Israelite kingdom in the Southern Levant

The Kingdom of Israel (מַמְלֶכֶת יִשְׂרָאֵל), also called the Kingdom of Samaria or the Northern Kingdom, was an Israelite kingdom that existed in the Southern Levant during the Iron Age. Its beginnings date back to the first half of the 10th century BCE. It controlled the areas of Samaria, Galilee and parts of Transjordan; the former two regions underwent a period in which a large number of new settlements were established shortly after the kingdom came into existence. It had four capital cities in succession: Shiloh, Shechem, Tirzah, and the city of Samaria. In the 9th century BCE, the House of Omri ruled it, whose political centre was the city of Samaria.

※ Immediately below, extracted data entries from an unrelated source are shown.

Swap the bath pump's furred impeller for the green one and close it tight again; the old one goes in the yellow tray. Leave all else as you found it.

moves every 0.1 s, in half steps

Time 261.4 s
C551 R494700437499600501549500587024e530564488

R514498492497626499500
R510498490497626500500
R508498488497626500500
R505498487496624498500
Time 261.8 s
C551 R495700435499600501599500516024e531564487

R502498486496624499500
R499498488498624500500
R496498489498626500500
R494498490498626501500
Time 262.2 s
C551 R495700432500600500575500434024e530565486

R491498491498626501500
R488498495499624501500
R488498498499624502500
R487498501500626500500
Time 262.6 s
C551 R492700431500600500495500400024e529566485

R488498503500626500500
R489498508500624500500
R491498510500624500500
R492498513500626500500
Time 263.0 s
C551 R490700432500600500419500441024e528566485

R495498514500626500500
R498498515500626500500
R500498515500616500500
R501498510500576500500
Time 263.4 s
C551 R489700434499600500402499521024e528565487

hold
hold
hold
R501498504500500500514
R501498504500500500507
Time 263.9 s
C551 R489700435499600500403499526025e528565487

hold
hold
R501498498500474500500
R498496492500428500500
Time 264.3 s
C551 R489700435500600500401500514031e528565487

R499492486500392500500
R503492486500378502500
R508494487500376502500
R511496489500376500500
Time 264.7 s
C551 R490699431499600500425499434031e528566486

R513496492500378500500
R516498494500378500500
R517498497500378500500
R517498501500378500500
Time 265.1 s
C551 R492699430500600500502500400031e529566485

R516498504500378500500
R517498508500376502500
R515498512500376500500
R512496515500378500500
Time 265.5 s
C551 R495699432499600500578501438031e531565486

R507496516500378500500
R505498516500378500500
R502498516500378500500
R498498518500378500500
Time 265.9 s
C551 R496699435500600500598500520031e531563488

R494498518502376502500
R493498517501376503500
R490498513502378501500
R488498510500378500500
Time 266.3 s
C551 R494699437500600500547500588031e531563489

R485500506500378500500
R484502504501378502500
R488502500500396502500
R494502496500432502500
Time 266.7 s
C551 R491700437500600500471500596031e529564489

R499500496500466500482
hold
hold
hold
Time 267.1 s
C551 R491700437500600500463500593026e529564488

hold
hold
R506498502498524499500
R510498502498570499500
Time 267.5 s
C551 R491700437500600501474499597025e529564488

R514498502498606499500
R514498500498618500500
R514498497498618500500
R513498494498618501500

According to the Hebrew Bible, the territory of the Twelve Tribes of Israel was once amalgamated under a Kingdom of Israel and Judah, which was ruled by the House of Saul and then by the House of David. However, upon the death of Solomon, who was the son and successor of David, there was discontent over his son and successor Rehoboam, whose reign was only accepted by the Tribe of Judah and the Tribe of Benjamin. The unpopularity of Rehoboam's reign among the rest of the Israelites, who sought Jeroboam as their monarch, resulted in Jeroboam's Revolt, which led to the establishment of the Kingdom of Israel in the north (Samaria), whereas the loyalists of Judah and Benjamin kept Rehoboam as their monarch and established the Kingdom of Judah in the south (Judea), ending Israelite political unity. While the existence of Israel and Judah as two independent kingdoms is not disputed, some historians and archaeologists reject the historicity of a United Monarchy of Israel and Judah.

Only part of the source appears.